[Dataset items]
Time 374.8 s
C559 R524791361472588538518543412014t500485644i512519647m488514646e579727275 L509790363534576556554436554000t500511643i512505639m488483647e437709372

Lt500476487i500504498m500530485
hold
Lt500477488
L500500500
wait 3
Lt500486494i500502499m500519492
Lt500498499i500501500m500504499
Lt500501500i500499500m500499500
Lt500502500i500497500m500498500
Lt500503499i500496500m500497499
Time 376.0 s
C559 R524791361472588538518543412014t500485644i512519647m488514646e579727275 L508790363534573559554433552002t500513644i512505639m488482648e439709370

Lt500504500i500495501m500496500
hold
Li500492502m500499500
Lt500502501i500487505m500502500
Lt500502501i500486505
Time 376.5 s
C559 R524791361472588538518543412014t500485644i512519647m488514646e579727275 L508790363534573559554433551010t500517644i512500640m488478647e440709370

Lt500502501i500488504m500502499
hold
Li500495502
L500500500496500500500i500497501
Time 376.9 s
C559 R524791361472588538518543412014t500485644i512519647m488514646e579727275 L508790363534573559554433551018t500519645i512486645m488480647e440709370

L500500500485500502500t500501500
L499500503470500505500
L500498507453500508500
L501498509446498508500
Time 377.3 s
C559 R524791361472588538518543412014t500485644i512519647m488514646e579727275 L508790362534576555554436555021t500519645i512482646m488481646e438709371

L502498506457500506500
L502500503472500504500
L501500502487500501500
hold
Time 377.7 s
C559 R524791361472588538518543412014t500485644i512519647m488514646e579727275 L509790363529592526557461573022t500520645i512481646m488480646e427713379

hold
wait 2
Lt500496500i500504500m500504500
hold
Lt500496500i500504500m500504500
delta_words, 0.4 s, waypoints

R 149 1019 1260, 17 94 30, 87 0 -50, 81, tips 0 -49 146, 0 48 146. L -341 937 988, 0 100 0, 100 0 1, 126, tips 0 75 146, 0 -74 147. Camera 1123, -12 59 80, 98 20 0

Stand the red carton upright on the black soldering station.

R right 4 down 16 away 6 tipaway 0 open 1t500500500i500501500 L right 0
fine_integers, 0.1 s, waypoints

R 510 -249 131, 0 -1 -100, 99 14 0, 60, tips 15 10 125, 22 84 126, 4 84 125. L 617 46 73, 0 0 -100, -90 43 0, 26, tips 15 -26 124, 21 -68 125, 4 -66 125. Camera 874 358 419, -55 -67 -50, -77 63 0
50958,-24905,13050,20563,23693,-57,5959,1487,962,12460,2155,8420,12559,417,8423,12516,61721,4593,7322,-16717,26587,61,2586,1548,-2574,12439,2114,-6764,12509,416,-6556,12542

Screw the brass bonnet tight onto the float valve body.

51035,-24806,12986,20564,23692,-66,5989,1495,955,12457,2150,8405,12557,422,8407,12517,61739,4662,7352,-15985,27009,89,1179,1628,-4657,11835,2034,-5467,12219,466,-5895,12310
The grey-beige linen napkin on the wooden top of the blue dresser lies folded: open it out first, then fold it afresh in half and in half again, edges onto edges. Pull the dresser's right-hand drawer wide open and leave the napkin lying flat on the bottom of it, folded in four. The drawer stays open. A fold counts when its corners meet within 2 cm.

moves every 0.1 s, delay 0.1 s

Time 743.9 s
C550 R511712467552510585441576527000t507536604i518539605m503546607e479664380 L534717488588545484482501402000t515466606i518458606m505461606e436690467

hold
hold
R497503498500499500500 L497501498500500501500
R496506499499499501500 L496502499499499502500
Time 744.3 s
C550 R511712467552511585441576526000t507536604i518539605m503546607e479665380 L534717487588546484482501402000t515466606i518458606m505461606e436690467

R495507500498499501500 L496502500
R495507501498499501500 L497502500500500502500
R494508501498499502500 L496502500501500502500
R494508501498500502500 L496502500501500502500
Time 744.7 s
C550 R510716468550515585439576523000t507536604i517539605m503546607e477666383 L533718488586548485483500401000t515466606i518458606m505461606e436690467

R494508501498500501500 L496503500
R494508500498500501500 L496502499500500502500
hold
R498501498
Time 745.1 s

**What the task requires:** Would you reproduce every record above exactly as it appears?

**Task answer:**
Time 374.8 s
C559 R524791361472588538518543412014t500485644i512519647m488514646e579727275 L509790363534576556554436554000t500511643i512505639m488483647e437709372

Lt500476487i500504498m500530485
hold
Lt500477488
L500500500
wait 3
Lt500486494i500502499m500519492
Lt500498499i500501500m500504499
Lt500501500i500499500m500499500
Lt500502500i500497500m500498500
Lt500503499i500496500m500497499
Time 376.0 s
C559 R524791361472588538518543412014t500485644i512519647m488514646e579727275 L508790363534573559554433552002t500513644i512505639m488482648e439709370

Lt500504500i500495501m500496500
hold
Li500492502m500499500
Lt500502501i500487505m500502500
Lt500502501i500486505
Time 376.5 s
C559 R524791361472588538518543412014t500485644i512519647m488514646e579727275 L508790363534573559554433551010t500517644i512500640m488478647e440709370

Lt500502501i500488504m500502499
hold
Li500495502
L500500500496500500500i500497501
Time 376.9 s
C559 R524791361472588538518543412014t500485644i512519647m488514646e579727275 L508790363534573559554433551018t500519645i512486645m488480647e440709370

L500500500485500502500t500501500
L499500503470500505500
L500498507453500508500
L501498509446498508500
Time 377.3 s
C559 R524791361472588538518543412014t500485644i512519647m488514646e579727275 L508790362534576555554436555021t500519645i512482646m488481646e438709371

L502498506457500506500
L502500503472500504500
L501500502487500501500
hold
Time 377.7 s
C559 R524791361472588538518543412014t500485644i512519647m488514646e579727275 L509790363529592526557461573022t500520645i512481646m488480646e427713379

hold
wait 2
Lt500496500i500504500m500504500
hold
Lt500496500i500504500m500504500
delta_words, 0.4 s, waypoints

R 149 1019 1260, 17 94 30, 87 0 -50, 81, tips 0 -49 146, 0 48 146. L -341 937 988, 0 100 0, 100 0 1, 126, tips 0 75 146, 0 -74 147. Camera 1123, -12 59 80, 98 20 0

Stand the red carton upright on the black soldering station.

R right 4 down 16 away 6 tipaway 0 open 1t500500500i500501500 L right 0
fine_integers, 0.1 s, waypoints

R 510 -249 131, 0 -1 -100, 99 14 0, 60, tips 15 10 125, 22 84 126, 4 84 125. L 617 46 73, 0 0 -100, -90 43 0, 26, tips 15 -26 124, 21 -68 125, 4 -66 125. Camera 874 358 419, -55 -67 -50, -77 63 0
50958,-24905,13050,20563,23693,-57,5959,1487,962,12460,2155,8420,12559,417,8423,12516,61721,4593,7322,-16717,26587,61,2586,1548,-2574,12439,2114,-6764,12509,416,-6556,12542

Screw the brass bonnet tight onto the float valve body.

51035,-24806,12986,20564,23692,-66,5989,1495,955,12457,2150,8405,12557,422,8407,12517,61739,4662,7352,-15985,27009,89,1179,1628,-4657,11835,2034,-5467,12219,466,-5895,12310
The grey-beige linen napkin on the wooden top of the blue dresser lies folded: open it out first, then fold it afresh in half and in half again, edges onto edges. Pull the dresser's right-hand drawer wide open and leave the napkin lying flat on the bottom of it, folded in four. The drawer stays open. A fold counts when its corners meet within 2 cm.

moves every 0.1 s, delay 0.1 s

Time 743.9 s
C550 R511712467552510585441576527000t507536604i518539605m503546607e479664380 L534717488588545484482501402000t515466606i518458606m505461606e436690467

hold
hold
R497503498500499500500 L497501498500500501500
R496506499499499501500 L496502499499499502500
Time 744.3 s
C550 R511712467552511585441576526000t507536604i518539605m503546607e479665380 L534717487588546484482501402000t515466606i518458606m505461606e436690467

R495507500498499501500 L496502500
R495507501498499501500 L497502500500500502500
R494508501498499502500 L496502500501500502500
R494508501498500502500 L496502500501500502500
Time 744.7 s
C550 R510716468550515585439576523000t507536604i517539605m503546607e477666383 L533718488586548485483500401000t515466606i518458606m505461606e436690467

R494508501498500501500 L496503500
R494508500498500501500 L496502499500500502500
hold
R498501498
Time 745.1 s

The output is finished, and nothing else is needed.